In our own lives, we don't get a second chance to do things again. I try to make sure that our daughter gets it right the first time. I pay attention to her education and her play. I pay for her to go to a private pre-school, and have already enrolled her in the best school in the city. My life is not bad, but it is not as good as it might have been if I had had a better start. I am giving my daughter the best start we can afford, and I hope she does the same for her own children.

Here in Japan there is an old principle about successive generations. Each new generation should be able to do better than the generation which preceded it. Each generation should be smarter, wiser, and wealthier.
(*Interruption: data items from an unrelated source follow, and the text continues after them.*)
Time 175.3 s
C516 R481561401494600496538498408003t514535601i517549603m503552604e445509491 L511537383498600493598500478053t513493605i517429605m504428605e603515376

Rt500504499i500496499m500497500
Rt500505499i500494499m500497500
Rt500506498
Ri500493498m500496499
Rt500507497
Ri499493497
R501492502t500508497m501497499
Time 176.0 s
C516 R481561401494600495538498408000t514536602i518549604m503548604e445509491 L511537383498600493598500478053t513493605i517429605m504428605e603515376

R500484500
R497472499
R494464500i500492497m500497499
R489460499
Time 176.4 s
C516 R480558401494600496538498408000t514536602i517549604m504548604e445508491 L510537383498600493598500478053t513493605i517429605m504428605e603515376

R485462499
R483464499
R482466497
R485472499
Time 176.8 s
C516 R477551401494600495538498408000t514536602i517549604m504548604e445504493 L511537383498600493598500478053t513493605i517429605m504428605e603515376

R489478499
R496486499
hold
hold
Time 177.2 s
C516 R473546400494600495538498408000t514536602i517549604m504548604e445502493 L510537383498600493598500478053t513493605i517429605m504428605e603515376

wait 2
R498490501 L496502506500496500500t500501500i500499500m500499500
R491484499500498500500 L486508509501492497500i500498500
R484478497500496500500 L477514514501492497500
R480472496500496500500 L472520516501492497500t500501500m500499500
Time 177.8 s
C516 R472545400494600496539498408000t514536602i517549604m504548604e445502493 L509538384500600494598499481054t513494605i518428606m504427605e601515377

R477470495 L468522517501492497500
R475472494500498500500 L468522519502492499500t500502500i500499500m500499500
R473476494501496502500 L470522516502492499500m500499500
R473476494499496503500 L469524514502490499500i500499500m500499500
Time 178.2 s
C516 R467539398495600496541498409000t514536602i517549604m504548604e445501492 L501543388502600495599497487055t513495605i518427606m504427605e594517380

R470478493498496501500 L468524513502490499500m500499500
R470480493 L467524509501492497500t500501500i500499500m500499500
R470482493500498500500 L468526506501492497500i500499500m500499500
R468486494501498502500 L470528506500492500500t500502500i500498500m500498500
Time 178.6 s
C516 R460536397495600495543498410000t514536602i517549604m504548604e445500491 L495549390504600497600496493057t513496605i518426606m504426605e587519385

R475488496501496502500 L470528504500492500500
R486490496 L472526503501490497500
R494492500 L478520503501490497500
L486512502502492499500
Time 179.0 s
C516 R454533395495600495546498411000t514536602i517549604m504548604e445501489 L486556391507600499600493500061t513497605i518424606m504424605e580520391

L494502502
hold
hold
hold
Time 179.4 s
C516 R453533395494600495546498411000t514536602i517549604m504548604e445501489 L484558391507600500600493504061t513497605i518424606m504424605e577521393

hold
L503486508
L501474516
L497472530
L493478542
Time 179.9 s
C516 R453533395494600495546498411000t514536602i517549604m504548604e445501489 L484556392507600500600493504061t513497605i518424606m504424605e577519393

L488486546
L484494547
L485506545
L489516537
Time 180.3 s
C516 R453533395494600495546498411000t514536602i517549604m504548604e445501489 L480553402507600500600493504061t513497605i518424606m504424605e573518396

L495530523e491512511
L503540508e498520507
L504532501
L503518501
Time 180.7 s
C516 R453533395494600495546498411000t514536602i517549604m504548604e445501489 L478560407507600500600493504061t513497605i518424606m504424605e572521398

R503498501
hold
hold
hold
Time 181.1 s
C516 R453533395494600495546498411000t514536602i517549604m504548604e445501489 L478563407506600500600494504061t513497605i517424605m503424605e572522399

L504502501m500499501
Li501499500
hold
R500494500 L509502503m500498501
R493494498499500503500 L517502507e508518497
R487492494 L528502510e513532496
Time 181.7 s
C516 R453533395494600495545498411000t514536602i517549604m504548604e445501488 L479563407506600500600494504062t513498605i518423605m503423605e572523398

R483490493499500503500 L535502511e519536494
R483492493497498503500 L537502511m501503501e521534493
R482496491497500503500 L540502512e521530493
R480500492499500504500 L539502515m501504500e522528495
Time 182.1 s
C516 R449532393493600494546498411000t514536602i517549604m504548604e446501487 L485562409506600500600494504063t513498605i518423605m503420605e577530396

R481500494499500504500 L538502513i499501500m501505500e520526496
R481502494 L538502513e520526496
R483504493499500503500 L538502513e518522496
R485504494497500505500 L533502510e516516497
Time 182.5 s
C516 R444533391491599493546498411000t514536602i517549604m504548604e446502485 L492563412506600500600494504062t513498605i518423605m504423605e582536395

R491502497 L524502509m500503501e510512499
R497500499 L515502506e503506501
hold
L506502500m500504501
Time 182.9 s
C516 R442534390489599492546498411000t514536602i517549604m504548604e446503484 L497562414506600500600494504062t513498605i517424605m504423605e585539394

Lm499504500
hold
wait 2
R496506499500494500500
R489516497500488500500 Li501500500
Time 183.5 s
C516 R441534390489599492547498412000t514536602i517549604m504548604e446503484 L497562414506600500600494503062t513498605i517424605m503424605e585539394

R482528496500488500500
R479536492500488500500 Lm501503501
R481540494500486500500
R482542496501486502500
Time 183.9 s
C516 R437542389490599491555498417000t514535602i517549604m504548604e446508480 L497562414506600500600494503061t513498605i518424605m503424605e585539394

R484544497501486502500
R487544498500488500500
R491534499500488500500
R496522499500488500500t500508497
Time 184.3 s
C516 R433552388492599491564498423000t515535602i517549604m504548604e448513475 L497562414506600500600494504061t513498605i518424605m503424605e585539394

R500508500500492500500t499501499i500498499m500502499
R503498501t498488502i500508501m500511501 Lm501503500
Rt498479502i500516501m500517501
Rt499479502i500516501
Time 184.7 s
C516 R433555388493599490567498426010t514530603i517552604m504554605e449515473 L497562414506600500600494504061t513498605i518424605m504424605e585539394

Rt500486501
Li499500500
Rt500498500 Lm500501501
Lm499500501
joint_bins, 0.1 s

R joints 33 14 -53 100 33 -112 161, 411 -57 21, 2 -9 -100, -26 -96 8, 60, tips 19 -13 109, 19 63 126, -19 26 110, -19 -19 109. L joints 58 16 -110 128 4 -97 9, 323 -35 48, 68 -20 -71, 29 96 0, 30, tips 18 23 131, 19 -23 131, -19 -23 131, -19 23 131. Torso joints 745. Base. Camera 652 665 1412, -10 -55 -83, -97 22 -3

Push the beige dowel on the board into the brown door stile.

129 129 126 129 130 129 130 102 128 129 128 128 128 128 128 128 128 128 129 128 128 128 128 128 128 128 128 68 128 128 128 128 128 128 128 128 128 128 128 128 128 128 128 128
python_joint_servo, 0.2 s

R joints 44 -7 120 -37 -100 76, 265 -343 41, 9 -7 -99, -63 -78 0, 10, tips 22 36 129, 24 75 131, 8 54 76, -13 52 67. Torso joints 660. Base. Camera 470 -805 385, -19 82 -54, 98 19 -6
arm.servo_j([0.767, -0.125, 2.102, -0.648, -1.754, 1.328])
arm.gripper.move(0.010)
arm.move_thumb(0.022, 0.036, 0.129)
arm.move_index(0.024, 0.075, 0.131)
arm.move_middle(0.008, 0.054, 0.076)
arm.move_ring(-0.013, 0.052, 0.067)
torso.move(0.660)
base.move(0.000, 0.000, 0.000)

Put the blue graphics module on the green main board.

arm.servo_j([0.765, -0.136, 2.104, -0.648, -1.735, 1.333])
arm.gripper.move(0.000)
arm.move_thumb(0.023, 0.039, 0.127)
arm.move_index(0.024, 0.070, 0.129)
Our job is not necessarily to focus on our own well being, but for the well being of those who follow us. Many people ask what they can do to make the world a better place. The answer is to be as successful and productive as you can.
 
<Many people ask what they can do to make the world a better place.>
My answer to this--and this is not original to me--would be raise empathetic, grounded children. :)
 
You're fiancé has already went through the growing pains, both literal and metaphorical. This is you're saving grace. If anything, she's going to tell you what to do. Survive the terrible twos, and you earn your salt I say.

Planned our kid/s, currently trying.
Surprisingly, going through puppyhood twice gave me tremendous amounts of confidence in my child rearing abilities. Before I catch flak for it, I do know there is a giant difference, just saying it's an ego boost knowing what kind of dynamic I have with my wife.
 
Were your children planned?

Yes

Were you prepared?

I felt I was at the time, but you're never really "ready".

At what point did you feel confident in your parental abilities?

You learn, you adapt, you grow as a parent as you go, you get confident pretty quickly. As for advice, you know, all the common sense things, just make sure you give them your time, support and lots of patience and love and go from there.